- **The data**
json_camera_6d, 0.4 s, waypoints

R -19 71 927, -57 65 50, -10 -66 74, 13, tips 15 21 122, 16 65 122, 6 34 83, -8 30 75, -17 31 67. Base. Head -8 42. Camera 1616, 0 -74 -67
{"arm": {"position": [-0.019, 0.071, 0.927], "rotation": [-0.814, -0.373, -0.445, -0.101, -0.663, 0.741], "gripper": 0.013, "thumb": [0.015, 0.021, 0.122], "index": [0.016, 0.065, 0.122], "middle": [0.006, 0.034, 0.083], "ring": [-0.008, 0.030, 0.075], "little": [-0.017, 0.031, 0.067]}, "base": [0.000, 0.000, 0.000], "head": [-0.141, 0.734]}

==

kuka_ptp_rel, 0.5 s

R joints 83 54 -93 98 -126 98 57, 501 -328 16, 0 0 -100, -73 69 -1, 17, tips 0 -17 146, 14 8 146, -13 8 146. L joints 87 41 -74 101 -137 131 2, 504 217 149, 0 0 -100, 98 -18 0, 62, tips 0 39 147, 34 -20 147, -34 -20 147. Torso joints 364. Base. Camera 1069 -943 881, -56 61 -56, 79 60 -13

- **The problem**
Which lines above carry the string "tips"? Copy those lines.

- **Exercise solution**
R -19 71 927, -57 65 50, -10 -66 74, 13, tips 15 21 122, 16 65 122, 6 34 83, -8 30 75, -17 31 67. Base. Head -8 42. Camera 1616, 0 -74 -67
R joints 83 54 -93 98 -126 98 57, 501 -328 16, 0 0 -100, -73 69 -1, 17, tips 0 -17 146, 14 8 146, -13 8 146. L joints 87 41 -74 101 -137 131 2, 504 217 149, 0 0 -100, 98 -18 0, 62, tips 0 39 147, 34 -20 147, -34 -20 147. Torso joints 364. Base. Camera 1069 -943 881, -56 61 -56, 79 60 -13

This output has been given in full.